After he had been taken through his evidence (and failed to respond to what seemed an attempted prompt) by the Garda in charge the only relevance of his evidence was that a) the area was restricted and b) that he was worried for the safety of the protesters.

This (and the reason for the possible attempted prompt) was of importance when Coffey developed his defence summary on the legal grounds that Section 14 (1) of the Public Order Act required there to be an element of fear arising from the actions of those to be charged under the Act.

None of the evidence for the Prosecution had shown the presence of fear of anyone from the defendants and, furthermore, he submitted, any element of fear was much more likely to arise from the presence of two men holding firearms, to whit, the British military personnel.

The second part of the Defence summary dealt with right to protest, Coffey quoting a number of legal sources, also referencing the Irish Government’s recognition of a Palestinian state and statistics of people killed by the Israeli state against which the activists had been protesting.
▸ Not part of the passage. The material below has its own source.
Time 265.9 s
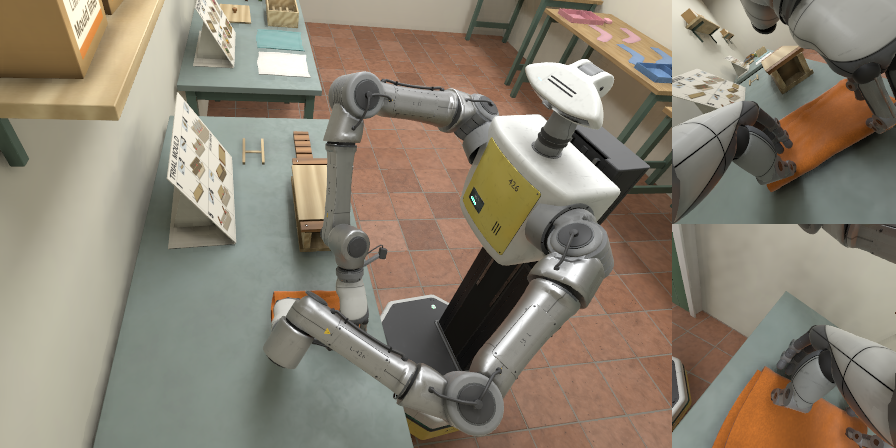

Judge Hughes announced that a recess was due for lunch and that he wished to consult legal authority (case law etc) so they would recess and reconvene in an hours’ time.

A number of supporters who had taken time off from other commitments left at this point while a few arrived instead.

THE JUDGEMENT

After reconvening Judge Hughes began his long drawn out summing up and it gradually became clear that he intended to find the accused guilty. However people awaited with varying degrees of patience for the details of the sentence.

The Judge referred to the right to protest but also to the restrictions upon it (usually limiting its effectiveness) though he did not say that, nor that powers exist to abolish those rights when the State feels it necessary.

With regard to the ‘element of fear’ required for conviction under the Public Order Act Hughes quoted a judgement as a reference that seemed neither relevant nor reasonable, involving a woman experiencing fear of being broken into and even fear of children playing outside her home.

Despite repeating the standard claim of capitalist law that judges cannot adjudicate emotionally nor be swayed by what was occurring in Palestine, John Hughes revealed his own political bias when he bizarrely claimed that a British fleet had been welcomed into an Irish port in 1820.

He revealed his political naivety also when he expressed surprise that the British had not replied to the Garda communication regarding the incident.

On submission by Coffey regarding the lack of previous convictions and effect of criminal convictions on the lives of the three, Johnson, again drawing out the moment, gave them what amounts to a conditional discharge with a provisional forfeit of 500 euro.2

No doubt the desire not to create martyrs around whom solidarity campaigns might intensify played at least as much a part as any concern for the lives of the activists.

The defendants and their supporters left; outside the court they were embraced by a number of supporters before the gathering broke up, some attending to other solidarity activities elsewhere. The show of support was a good sign of solidarity against state repression.3

View of some of the people outside the courthouse on Thursday in solidarity with the three activists (Photo: Rebel Breeze)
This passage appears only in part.